Treasury Strategies Lobbies European Parliament on MMF Proposals

US treasury consulting firm Treasury Strategies has made public a letter that it recently submitted to members of the European Parliament (EP) regarding its proposed legislation affecting European domiciled money market mutual funds (MMFs).

“Since the debate has now moved from the regulators and into Parliament, we considered it important to share with the members of parliament [MPs] our work pertinent to the issues,” the firm comments.

In the letter, dated 30 January 2014, Treasury Strategies partners Tony Carfang and Cathy Gregg write: “As you know, MMFs are an important tool for corporations and institutions to effectively manage their daily cash flows. They also provide critical short-term credit to borrowers in the financial markets.”

The letter is accompanied by copy of the firm’s publication ‘European Money Market Mutual Fund Survey on Regulation – February 2013’. Carfang and Gregg write: “Our survey findings raise a serious concern that we bring to your attention:

“If proposed regulations restricting the operation of constant net asset value MMFs (CNAV) are enacted, corporate treasurers will greatly reduce their investments in these funds and transfer their cash into already swollen deposits at commercial banks. This will lead to increased concentration and risk in the banking sector while also depriving investors of an important liquidity management tool.”

The letter continues: “The MMF industry in Europe is a significant one, and includes both CNAV funds and variable net asset value (VNAV) funds that fluctuate in value each day. Together these account for 25% of total corporate cash investments in Europe.”

It highlights the survey finding that 61% of corporate treasurers invest company cash in CNAV funds only, while 30% use a combination of VNAV and CNAV funds. However, the EP’s proposed regulations “will diminish the viability of the CNAV Funds.”

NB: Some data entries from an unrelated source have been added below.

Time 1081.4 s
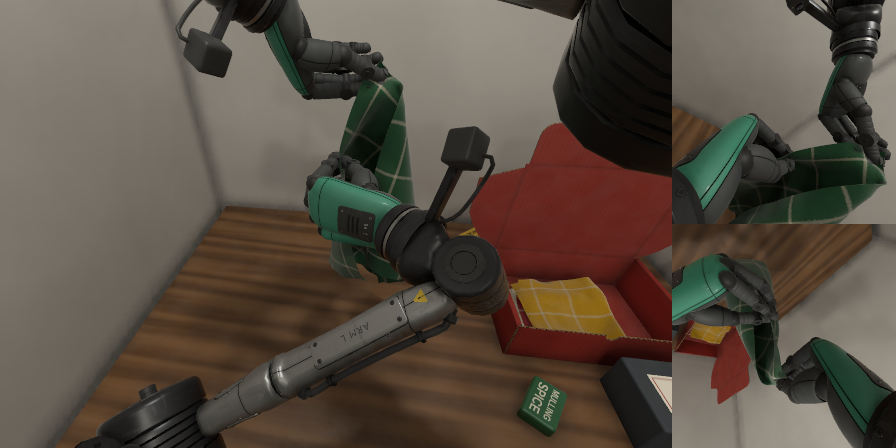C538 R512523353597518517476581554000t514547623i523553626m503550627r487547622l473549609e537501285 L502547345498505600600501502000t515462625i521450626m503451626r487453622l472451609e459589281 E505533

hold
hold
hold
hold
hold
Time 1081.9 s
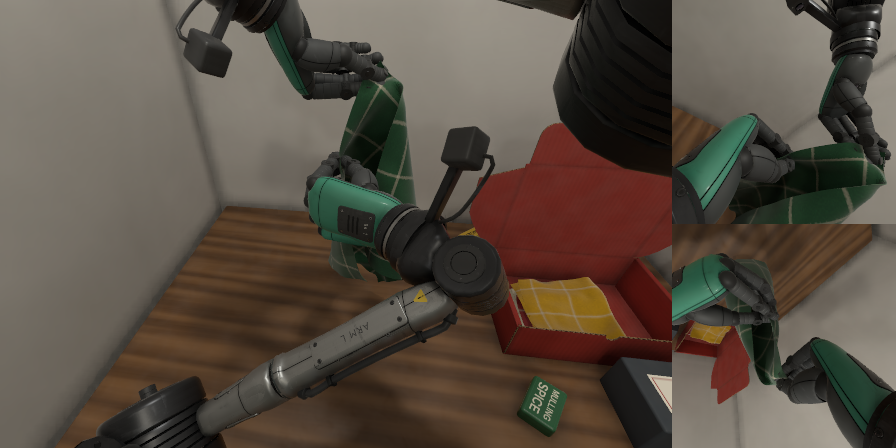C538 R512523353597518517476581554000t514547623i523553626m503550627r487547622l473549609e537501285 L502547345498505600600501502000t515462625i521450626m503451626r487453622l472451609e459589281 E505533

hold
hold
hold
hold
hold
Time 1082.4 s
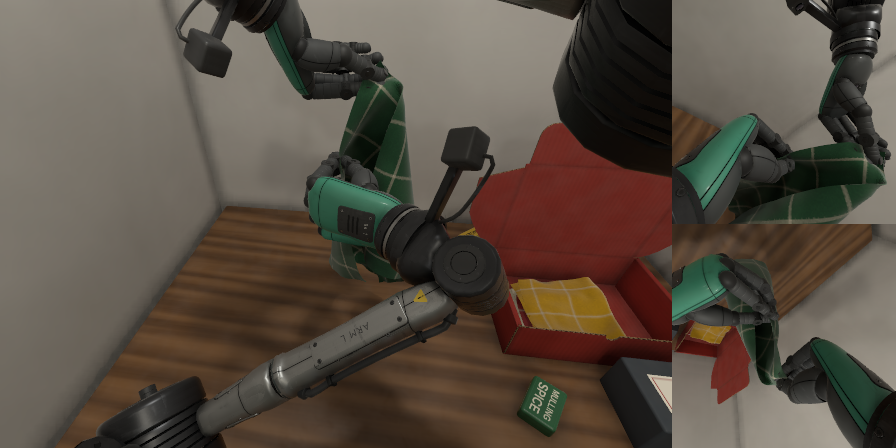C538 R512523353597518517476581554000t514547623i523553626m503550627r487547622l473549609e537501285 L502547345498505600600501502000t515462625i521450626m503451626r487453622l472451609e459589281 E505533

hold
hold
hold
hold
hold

Among the survey’s other findings that are highlighted to MPs:

  • If CNAV funds were impaired by the proposed regulations, 69% of investors who invest only in CNAV funds would reduce or discontinue using MMFs. These investors represent 91% of the portfolio value reported in the survey.
  • Seventy-two per cent of CNAV investors would substitute European bank deposits as an alternative to some of their investment in MMFs.
  • Thirty-nine per cent of CNAV investors would substitute bank deposits in other jurisdictions as an alternative to some of their investment in MMFs.

Carfang and Gregg conclude that “the survey results further support the conclusions that MMFs have become a significant cash management tool for European institutions, that CNAV MMFs represent a large portion of MMF holdings by European institutions, and that changing European MMF regulations to require VNAV would significantly reduce investment in European MMFs.”